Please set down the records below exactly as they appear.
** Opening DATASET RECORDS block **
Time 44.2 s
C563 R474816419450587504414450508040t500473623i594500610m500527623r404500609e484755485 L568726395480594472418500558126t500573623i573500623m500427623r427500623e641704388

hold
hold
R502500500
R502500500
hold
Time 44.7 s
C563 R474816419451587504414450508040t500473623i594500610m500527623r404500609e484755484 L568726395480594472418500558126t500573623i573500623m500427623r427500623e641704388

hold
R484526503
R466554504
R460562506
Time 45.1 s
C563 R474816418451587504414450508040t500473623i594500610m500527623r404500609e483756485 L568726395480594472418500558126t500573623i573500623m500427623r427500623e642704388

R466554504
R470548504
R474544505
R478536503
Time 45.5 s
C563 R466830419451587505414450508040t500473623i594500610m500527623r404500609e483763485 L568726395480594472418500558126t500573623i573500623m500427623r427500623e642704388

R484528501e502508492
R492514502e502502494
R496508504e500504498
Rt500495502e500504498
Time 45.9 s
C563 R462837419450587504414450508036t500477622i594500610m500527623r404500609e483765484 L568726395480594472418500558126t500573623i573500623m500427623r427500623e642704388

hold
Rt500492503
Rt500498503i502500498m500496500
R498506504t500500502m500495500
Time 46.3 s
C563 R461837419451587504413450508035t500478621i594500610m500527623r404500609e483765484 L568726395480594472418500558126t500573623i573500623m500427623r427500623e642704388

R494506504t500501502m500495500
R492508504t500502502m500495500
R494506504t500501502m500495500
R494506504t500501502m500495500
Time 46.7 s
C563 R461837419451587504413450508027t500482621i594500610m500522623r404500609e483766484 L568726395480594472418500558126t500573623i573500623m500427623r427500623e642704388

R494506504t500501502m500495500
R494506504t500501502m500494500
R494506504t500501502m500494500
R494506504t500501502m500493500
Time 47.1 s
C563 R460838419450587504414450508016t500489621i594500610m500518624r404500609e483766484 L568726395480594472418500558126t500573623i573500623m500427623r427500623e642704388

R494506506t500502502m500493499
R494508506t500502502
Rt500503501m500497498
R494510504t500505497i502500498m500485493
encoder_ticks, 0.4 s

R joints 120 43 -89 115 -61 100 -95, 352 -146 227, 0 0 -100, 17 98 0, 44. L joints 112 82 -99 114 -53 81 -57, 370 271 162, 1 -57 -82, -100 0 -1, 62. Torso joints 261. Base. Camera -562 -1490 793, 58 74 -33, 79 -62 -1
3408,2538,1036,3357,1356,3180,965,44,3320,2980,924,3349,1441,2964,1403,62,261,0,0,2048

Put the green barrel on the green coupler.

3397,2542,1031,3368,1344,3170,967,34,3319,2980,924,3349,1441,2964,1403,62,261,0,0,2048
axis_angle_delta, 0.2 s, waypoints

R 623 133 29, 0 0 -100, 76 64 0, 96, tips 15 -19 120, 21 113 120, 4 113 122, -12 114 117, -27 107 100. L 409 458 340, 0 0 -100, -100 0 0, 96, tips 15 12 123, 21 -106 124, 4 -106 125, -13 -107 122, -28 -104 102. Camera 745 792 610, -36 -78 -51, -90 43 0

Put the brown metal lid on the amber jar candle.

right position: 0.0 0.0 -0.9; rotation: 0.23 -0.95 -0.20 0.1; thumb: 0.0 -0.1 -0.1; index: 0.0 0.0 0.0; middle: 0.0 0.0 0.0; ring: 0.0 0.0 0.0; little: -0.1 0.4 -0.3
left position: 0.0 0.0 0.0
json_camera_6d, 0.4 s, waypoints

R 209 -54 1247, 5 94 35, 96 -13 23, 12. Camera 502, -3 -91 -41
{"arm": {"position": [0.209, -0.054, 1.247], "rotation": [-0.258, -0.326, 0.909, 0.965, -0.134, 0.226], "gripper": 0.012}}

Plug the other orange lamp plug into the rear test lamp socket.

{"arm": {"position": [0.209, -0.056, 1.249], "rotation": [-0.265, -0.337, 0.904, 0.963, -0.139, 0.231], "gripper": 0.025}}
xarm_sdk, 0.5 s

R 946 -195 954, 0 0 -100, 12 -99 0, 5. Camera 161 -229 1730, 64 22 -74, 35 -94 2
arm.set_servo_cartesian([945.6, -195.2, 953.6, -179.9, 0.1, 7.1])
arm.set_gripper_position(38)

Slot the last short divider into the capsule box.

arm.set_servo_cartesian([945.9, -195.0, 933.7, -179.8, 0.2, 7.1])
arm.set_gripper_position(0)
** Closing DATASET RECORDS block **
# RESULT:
Time 44.2 s
C563 R474816419450587504414450508040t500473623i594500610m500527623r404500609e484755485 L568726395480594472418500558126t500573623i573500623m500427623r427500623e641704388

hold
hold
R502500500
R502500500
hold
Time 44.7 s
C563 R474816419451587504414450508040t500473623i594500610m500527623r404500609e484755484 L568726395480594472418500558126t500573623i573500623m500427623r427500623e641704388

hold
R484526503
R466554504
R460562506
Time 45.1 s
C563 R474816418451587504414450508040t500473623i594500610m500527623r404500609e483756485 L568726395480594472418500558126t500573623i573500623m500427623r427500623e642704388

R466554504
R470548504
R474544505
R478536503
Time 45.5 s
C563 R466830419451587505414450508040t500473623i594500610m500527623r404500609e483763485 L568726395480594472418500558126t500573623i573500623m500427623r427500623e642704388

R484528501e502508492
R492514502e502502494
R496508504e500504498
Rt500495502e500504498
Time 45.9 s
C563 R462837419450587504414450508036t500477622i594500610m500527623r404500609e483765484 L568726395480594472418500558126t500573623i573500623m500427623r427500623e642704388

hold
Rt500492503
Rt500498503i502500498m500496500
R498506504t500500502m500495500
Time 46.3 s
C563 R461837419451587504413450508035t500478621i594500610m500527623r404500609e483765484 L568726395480594472418500558126t500573623i573500623m500427623r427500623e642704388

R494506504t500501502m500495500
R492508504t500502502m500495500
R494506504t500501502m500495500
R494506504t500501502m500495500
Time 46.7 s
C563 R461837419451587504413450508027t500482621i594500610m500522623r404500609e483766484 L568726395480594472418500558126t500573623i573500623m500427623r427500623e642704388

R494506504t500501502m500495500
R494506504t500501502m500494500
R494506504t500501502m500494500
R494506504t500501502m500493500
Time 47.1 s
C563 R460838419450587504414450508016t500489621i594500610m500518624r404500609e483766484 L568726395480594472418500558126t500573623i573500623m500427623r427500623e642704388

R494506506t500502502m500493499
R494508506t500502502
Rt500503501m500497498
R494510504t500505497i502500498m500485493
encoder_ticks, 0.4 s

R joints 120 43 -89 115 -61 100 -95, 352 -146 227, 0 0 -100, 17 98 0, 44. L joints 112 82 -99 114 -53 81 -57, 370 271 162, 1 -57 -82, -100 0 -1, 62. Torso joints 261. Base. Camera -562 -1490 793, 58 74 -33, 79 -62 -1
3408,2538,1036,3357,1356,3180,965,44,3320,2980,924,3349,1441,2964,1403,62,261,0,0,2048

Put the green barrel on the green coupler.

3397,2542,1031,3368,1344,3170,967,34,3319,2980,924,3349,1441,2964,1403,62,261,0,0,2048
axis_angle_delta, 0.2 s, waypoints

R 623 133 29, 0 0 -100, 76 64 0, 96, tips 15 -19 120, 21 113 120, 4 113 122, -12 114 117, -27 107 100. L 409 458 340, 0 0 -100, -100 0 0, 96, tips 15 12 123, 21 -106 124, 4 -106 125, -13 -107 122, -28 -104 102. Camera 745 792 610, -36 -78 -51, -90 43 0

Put the brown metal lid on the amber jar candle.

right position: 0.0 0.0 -0.9; rotation: 0.23 -0.95 -0.20 0.1; thumb: 0.0 -0.1 -0.1; index: 0.0 0.0 0.0; middle: 0.0 0.0 0.0; ring: 0.0 0.0 0.0; little: -0.1 0.4 -0.3
left position: 0.0 0.0 0.0
json_camera_6d, 0.4 s, waypoints

R 209 -54 1247, 5 94 35, 96 -13 23, 12. Camera 502, -3 -91 -41
{"arm": {"position": [0.209, -0.054, 1.247], "rotation": [-0.258, -0.326, 0.909, 0.965, -0.134, 0.226], "gripper": 0.012}}

Plug the other orange lamp plug into the rear test lamp socket.

{"arm": {"position": [0.209, -0.056, 1.249], "rotation": [-0.265, -0.337, 0.904, 0.963, -0.139, 0.231], "gripper": 0.025}}
xarm_sdk, 0.5 s

R 946 -195 954, 0 0 -100, 12 -99 0, 5. Camera 161 -229 1730, 64 22 -74, 35 -94 2
arm.set_servo_cartesian([945.6, -195.2, 953.6, -179.9, 0.1, 7.1])
arm.set_gripper_position(38)

Slot the last short divider into the capsule box.

arm.set_servo_cartesian([945.9, -195.0, 933.7, -179.8, 0.2, 7.1])
arm.set_gripper_position(0)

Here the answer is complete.